Observations on Implementations

An implementation that does not support garbage collection and implements all library-calls described here as no-ops is conforming. Hence a minimal implementation is trivial. A full implementation supporting either garbage collection or more accurate leak detection requires the following additions. We are in the process of implementing the latter two, and hope to have the implementation available shortly:
  1. It must ensure that for programs obeying the restriction on safely-derived pointers are compiled such that any safely derived pointer remains visible to the garbage collector so long as it might still be dereferenced or used in a deallocation. Existing compilers already have this property for nearly all programs. Existing conservative collectors rely on it. A more careful discussion, including some performance results from a simple implementation that guarantees this property, can be found in Boehm, "Simple Garbage-Collector-Safety", PLDI 1996.

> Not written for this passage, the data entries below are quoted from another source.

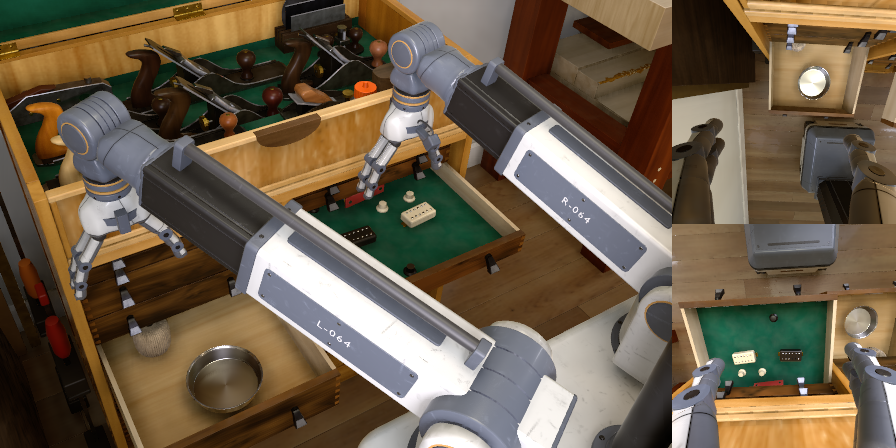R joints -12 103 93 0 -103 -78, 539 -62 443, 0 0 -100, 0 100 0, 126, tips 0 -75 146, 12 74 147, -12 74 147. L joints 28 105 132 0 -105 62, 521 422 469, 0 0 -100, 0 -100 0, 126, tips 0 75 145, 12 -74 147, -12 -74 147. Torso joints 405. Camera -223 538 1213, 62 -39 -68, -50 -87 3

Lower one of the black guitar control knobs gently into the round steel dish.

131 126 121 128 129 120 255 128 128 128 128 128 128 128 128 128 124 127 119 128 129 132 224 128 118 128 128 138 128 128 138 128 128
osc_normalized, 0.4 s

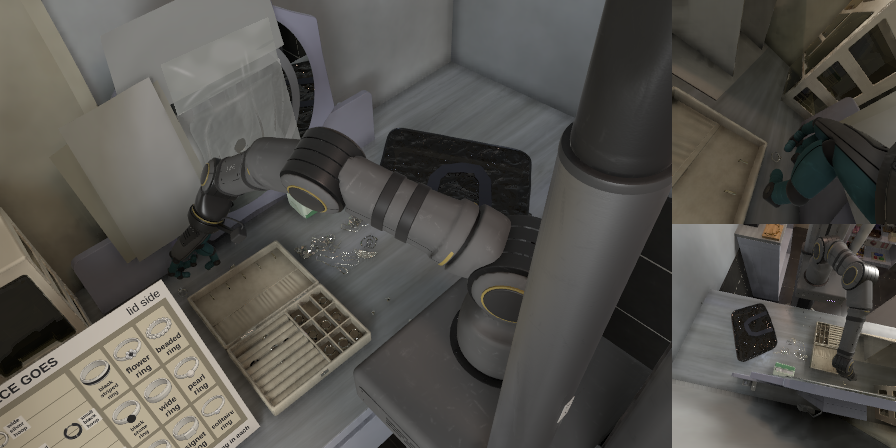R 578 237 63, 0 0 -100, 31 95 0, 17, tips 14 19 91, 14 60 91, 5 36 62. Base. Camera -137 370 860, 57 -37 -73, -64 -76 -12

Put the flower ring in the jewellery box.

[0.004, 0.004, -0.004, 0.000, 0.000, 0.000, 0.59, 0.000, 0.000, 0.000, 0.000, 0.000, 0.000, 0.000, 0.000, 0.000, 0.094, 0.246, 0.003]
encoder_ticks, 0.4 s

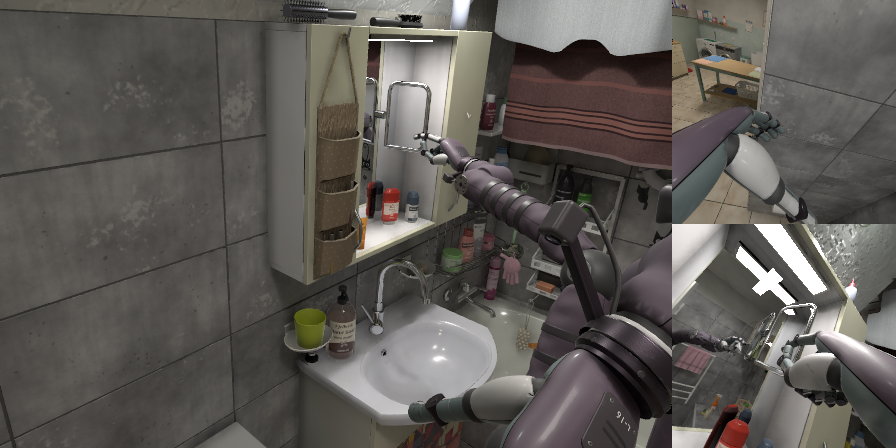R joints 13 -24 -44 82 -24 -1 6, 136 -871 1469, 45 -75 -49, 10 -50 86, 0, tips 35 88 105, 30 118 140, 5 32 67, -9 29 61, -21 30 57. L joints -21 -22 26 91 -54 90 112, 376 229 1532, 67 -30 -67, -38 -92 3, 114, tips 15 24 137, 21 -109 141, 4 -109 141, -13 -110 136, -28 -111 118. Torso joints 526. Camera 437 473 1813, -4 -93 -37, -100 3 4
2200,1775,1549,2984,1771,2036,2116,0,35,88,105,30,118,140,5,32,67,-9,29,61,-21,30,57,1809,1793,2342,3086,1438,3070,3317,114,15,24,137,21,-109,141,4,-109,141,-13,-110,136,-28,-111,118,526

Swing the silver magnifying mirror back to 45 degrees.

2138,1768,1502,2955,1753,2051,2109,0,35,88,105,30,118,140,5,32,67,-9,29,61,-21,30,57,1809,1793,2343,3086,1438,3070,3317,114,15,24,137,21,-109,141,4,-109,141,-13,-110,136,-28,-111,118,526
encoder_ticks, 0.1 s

  2. declare_reachable() and undeclare_reachable() can be implemented by simply maintaining a multiset of declared reachable pointers, and making sure that this multiset is visible to the garbage collector.
  3. Efficient implementations of declare_no_pointers() are more challenging, but feasible. Our existing conservative collectors instead implement a facility to provide similar information when an object is allocated or, through a separate API, for roots. The interface proposed here requires the collector to distinguish between various cases, including ranges within stack-allocated objects, and does not allow the collector to segregate objects based on this kind of information. Of course the API proposed here does have the major advantage that it allows pointer layout information to be specified in the constructor instead of at allocation time, which is much more consistent with the usual C++ model.

    Our current implementation strategy is to have declare_no_pointers() simply record its arguments in a data structure that allows efficient lookup of these ranges by address. When an address range is scanned, this data structure can be consulted. For large address ranges the added cost should be minimal, since it is amortized by other scanning overhead. We expect that when scanning small ranges during garbage collection in production code, it may be too expensive to always consult this data structure. In the initial implementation, we will ignore declare_no_pointers calls made on small objects. A better long term strategy would be, for example, to consider the information only on every nth garbage collection. This might cause objects accidentally "referenced" by pointers in such regions to be temporarily retained in spite of the declare_no_pointers calls. But they would not be retained for an unbounded period of time.